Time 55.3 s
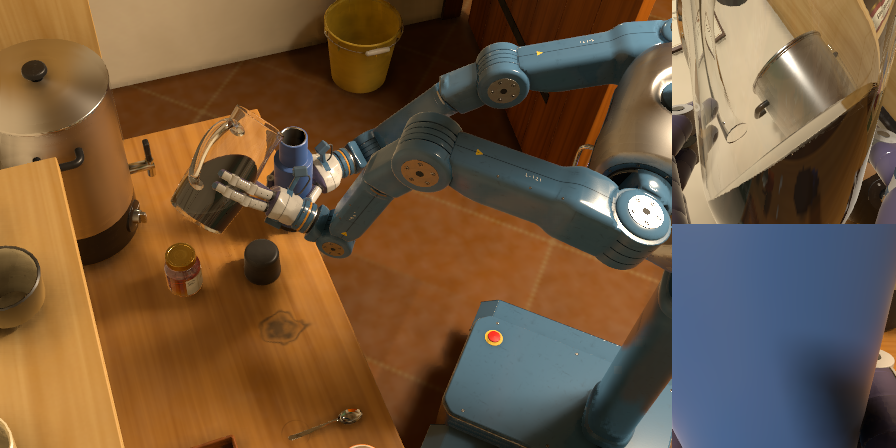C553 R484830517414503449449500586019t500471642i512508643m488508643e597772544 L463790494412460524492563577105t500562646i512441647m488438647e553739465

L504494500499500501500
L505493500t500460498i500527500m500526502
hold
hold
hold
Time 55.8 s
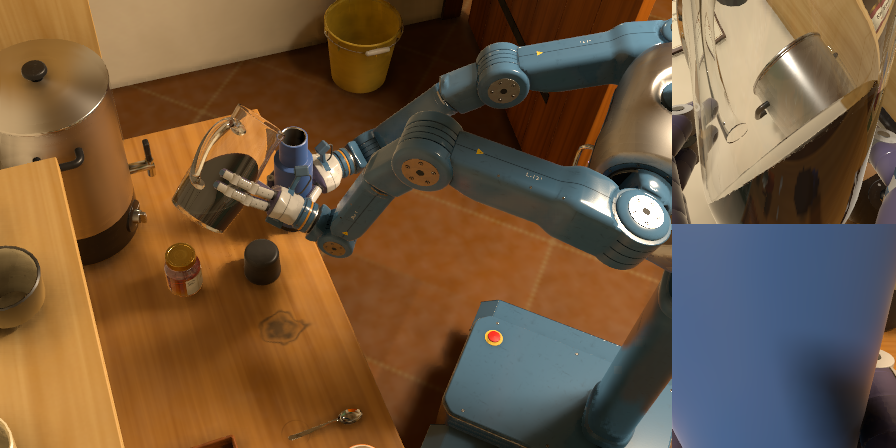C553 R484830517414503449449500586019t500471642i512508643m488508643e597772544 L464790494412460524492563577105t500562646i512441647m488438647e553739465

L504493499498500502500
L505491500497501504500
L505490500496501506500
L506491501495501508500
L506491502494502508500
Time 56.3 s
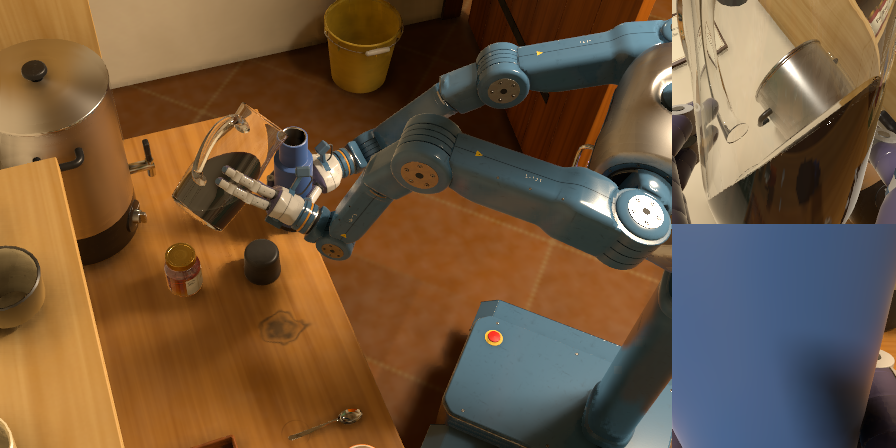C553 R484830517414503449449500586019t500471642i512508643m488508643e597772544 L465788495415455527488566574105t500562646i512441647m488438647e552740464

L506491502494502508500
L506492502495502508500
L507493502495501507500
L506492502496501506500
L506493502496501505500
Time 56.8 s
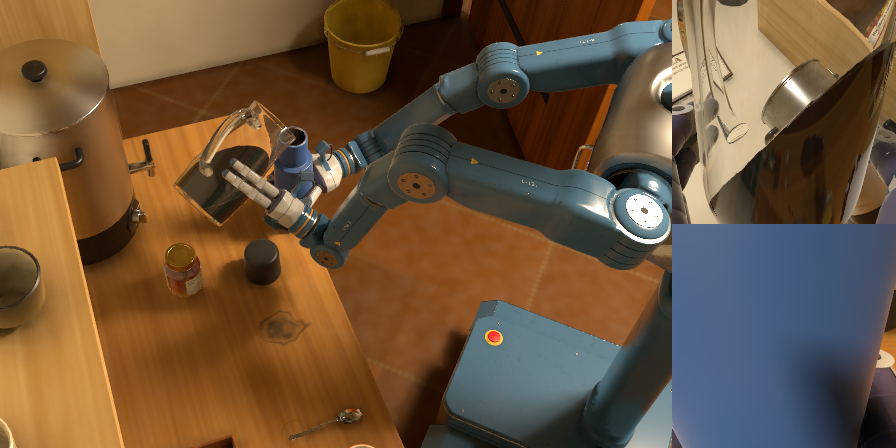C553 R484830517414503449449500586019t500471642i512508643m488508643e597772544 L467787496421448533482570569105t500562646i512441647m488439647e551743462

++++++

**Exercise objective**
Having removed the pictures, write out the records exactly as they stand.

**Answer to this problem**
Time 55.3 s
C553 R484830517414503449449500586019t500471642i512508643m488508643e597772544 L463790494412460524492563577105t500562646i512441647m488438647e553739465

L504494500499500501500
L505493500t500460498i500527500m500526502
hold
hold
hold
Time 55.8 s
C553 R484830517414503449449500586019t500471642i512508643m488508643e597772544 L464790494412460524492563577105t500562646i512441647m488438647e553739465

L504493499498500502500
L505491500497501504500
L505490500496501506500
L506491501495501508500
L506491502494502508500
Time 56.3 s
C553 R484830517414503449449500586019t500471642i512508643m488508643e597772544 L465788495415455527488566574105t500562646i512441647m488438647e552740464

L506491502494502508500
L506492502495502508500
L507493502495501507500
L506492502496501506500
L506493502496501505500
Time 56.8 s
C553 R484830517414503449449500586019t500471642i512508643m488508643e597772544 L467787496421448533482570569105t500562646i512441647m488439647e551743462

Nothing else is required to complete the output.